Tram formerly operated by Warsaw Commuter Railway

EN80 was a series of standard-gauge electric railcars and trailers operated by the Warsaw Commuter Railway from 1927 to 1972. 20 railcars and trailers were built in 1927 by English Electric. They were all repaired by Konstal after World War II, with the addition of 12 new trailers to the fleet.

== Genesis and production ==
After the Warsaw Commuter Railway (Warszawska Kolej Dojazdowa, WKD), then known as the Electric Commuter Railway, was built in the 1920s, the owners of the railway turned to English Electric, a British company, in order to produce the first standard-gauge tram to serve this route, as this was the first standard-gauge railway in Poland and no Polish trains could serve on it due to the gauge discrepancy.

English Electric complied. In 1927, it built 20 railcars and 20 trailers for the WKD. They were delivered to Poland before the line was opened, on 11 December 1927. After World War II, the rolling stock was rebuilt by Konstal in Chorzów. This was accompanied by 12 new trailers, built in 1948. The new EN80s were equipped with 45kW engines.

== Design ==
EN80 series trams were built of oak and pine timber. The interiors were composed of large oak benches, with a total capacity of 38 passengers. They were accompanied by small tables. The electric railcars included cabs on both sides, equipped with basic equipment.

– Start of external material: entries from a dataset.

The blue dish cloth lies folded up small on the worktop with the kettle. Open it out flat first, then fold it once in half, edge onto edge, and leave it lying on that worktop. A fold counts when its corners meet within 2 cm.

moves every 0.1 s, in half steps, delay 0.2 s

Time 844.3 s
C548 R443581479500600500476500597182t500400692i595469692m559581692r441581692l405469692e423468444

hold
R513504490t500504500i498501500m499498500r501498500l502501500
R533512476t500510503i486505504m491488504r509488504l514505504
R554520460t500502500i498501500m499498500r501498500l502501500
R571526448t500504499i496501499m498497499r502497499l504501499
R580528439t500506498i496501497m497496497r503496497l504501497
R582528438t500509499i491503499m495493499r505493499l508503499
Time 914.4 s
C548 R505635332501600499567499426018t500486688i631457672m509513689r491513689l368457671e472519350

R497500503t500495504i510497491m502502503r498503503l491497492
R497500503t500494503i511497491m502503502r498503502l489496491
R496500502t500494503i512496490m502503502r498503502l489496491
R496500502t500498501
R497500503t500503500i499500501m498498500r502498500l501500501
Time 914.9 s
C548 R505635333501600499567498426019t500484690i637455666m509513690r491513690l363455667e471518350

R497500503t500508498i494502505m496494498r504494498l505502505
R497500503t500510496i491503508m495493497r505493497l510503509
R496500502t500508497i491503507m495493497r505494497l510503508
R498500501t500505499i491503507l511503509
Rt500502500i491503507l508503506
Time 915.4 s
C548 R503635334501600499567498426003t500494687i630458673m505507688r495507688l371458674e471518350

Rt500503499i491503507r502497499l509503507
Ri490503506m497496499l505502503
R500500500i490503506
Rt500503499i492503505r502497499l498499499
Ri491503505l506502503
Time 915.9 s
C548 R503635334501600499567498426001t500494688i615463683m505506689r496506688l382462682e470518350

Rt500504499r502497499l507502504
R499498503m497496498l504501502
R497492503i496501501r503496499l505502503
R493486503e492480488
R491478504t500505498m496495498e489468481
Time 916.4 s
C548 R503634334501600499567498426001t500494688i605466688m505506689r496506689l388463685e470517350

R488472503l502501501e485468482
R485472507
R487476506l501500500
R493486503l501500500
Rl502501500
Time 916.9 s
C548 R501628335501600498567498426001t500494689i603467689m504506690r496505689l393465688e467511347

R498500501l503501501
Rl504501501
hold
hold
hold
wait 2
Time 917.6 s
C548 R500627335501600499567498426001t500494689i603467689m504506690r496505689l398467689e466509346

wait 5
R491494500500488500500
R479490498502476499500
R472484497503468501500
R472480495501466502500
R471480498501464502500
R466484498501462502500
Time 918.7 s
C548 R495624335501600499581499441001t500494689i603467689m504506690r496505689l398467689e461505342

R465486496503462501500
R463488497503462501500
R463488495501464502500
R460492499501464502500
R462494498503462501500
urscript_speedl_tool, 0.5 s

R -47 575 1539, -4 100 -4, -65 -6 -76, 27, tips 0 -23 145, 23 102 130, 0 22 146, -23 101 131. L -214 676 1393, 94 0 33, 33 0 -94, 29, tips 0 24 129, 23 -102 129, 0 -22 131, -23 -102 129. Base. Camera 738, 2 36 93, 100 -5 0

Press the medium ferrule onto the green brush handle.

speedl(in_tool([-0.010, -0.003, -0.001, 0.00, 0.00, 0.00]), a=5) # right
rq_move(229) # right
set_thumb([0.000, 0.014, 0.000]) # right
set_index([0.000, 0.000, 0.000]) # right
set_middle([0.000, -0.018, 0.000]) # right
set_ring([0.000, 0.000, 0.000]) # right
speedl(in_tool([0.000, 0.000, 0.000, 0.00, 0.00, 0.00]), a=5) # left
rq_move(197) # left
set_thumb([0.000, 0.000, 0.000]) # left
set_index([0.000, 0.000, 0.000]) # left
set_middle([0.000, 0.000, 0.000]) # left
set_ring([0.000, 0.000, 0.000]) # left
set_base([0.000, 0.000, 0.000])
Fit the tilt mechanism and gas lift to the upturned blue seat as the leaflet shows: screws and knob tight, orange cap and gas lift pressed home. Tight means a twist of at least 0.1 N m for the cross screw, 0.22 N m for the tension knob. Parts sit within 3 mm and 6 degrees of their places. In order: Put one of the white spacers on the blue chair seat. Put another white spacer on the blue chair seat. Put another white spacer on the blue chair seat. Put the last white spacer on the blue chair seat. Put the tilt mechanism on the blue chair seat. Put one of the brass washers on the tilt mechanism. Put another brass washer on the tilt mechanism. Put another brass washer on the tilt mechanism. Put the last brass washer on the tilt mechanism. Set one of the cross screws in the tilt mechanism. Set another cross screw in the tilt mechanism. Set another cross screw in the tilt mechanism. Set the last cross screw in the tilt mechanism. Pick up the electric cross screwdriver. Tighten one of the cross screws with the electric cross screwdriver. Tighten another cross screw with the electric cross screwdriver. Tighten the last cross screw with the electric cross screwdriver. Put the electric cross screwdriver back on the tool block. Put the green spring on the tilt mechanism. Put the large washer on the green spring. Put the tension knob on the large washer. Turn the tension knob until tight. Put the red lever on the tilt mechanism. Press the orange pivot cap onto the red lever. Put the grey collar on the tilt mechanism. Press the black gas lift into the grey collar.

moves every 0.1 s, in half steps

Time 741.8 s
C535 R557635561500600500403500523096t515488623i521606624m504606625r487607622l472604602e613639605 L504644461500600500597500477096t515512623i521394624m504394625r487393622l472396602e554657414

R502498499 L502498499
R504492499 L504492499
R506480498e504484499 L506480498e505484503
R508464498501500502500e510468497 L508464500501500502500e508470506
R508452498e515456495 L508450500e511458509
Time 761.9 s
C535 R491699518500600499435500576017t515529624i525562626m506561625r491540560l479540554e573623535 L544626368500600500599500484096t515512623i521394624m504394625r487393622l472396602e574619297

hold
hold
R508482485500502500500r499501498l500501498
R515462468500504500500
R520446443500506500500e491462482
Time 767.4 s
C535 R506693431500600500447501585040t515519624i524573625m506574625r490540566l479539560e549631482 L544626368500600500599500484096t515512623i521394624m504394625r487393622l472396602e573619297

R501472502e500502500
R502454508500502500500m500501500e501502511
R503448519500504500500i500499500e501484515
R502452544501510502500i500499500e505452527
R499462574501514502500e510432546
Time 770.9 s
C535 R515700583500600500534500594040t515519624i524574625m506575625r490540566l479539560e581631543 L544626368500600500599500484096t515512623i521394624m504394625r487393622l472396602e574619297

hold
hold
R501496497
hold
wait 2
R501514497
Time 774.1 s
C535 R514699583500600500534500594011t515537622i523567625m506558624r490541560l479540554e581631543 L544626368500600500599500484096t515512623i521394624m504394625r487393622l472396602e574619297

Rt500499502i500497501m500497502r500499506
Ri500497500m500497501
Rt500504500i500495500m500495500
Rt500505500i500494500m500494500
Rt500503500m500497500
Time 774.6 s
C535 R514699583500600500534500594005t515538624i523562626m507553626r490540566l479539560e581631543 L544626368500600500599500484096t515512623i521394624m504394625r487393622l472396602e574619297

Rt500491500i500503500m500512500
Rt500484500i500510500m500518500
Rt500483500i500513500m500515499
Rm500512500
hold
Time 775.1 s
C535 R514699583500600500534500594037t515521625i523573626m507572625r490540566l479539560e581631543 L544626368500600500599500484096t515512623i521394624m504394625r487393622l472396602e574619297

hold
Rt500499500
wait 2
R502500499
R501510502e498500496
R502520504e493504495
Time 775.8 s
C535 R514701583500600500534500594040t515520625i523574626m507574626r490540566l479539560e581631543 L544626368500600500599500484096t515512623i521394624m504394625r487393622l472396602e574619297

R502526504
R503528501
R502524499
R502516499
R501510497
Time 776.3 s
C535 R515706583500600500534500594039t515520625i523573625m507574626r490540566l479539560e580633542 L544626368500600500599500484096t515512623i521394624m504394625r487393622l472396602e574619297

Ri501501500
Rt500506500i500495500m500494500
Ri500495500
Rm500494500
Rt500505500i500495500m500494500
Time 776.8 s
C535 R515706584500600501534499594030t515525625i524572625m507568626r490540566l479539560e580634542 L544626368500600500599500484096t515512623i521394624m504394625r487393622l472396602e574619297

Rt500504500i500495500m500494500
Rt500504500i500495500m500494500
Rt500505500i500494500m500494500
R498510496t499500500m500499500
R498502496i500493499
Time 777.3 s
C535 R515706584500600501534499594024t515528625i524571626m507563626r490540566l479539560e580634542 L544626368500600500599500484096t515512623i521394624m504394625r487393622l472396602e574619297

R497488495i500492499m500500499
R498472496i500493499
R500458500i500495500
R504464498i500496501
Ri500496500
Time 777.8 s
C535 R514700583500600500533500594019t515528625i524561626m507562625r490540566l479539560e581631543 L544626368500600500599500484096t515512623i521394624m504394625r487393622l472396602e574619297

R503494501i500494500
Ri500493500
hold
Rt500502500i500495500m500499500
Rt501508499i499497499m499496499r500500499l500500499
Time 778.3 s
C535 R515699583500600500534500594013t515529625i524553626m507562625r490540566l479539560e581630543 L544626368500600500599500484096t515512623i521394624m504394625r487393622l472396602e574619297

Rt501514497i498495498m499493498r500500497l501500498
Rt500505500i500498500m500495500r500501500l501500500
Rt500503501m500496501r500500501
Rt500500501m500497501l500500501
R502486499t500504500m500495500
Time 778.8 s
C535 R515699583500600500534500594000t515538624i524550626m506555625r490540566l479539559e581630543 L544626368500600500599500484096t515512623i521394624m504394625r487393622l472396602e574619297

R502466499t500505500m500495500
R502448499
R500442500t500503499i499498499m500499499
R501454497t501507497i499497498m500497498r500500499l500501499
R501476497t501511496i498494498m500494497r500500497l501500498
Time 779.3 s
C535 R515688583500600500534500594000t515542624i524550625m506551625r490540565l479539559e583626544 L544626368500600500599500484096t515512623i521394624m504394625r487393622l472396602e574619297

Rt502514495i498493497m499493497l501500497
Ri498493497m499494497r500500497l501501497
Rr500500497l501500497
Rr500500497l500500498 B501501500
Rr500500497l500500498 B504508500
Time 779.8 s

Each of the EN80 railcars was equipped with two bogies. The wheels on the train had a diameter of 851 mm. The tram relied on overhead lines to provide a supply of 600 V of electricity through its pantograph.

== Service history ==
The railcars, arriving on 11 December 1927 in Poland, served the route from Warsaw to Grodzisk Mazowiecki, as well as the slower routes to Włochy and Milanówek, built in the 1930s. Prior to the start of World War II, the WKD became increasingly crowded. In 1939, WKD railcars carried a daily load of 40,000 passengers. Although most EN80s remained operational throughout the war, during the Warsaw Uprising and the Red Army's approach to Warsaw, General Government authorities began destroying units en masse. After the war had ended, by 16 May 1945, only 25 EN80s remained.

In order to fill the gap left in the EN80 fleet by the destruction, in 1948, Konstal's factory in Chorzów built 12 new trailers; all existing EN80s were also rebuilt. In 1951, after the WKD was rebranded, it had 20 railcars and 30 trailers in its inventory. The introduction of the Pafawag 101Na in 1972 resulted in the rapid retirement of EN80 trains; the last railcar was retired on 1 March 1973. One railcar, EN-16s, remains in the WKD's headquarters.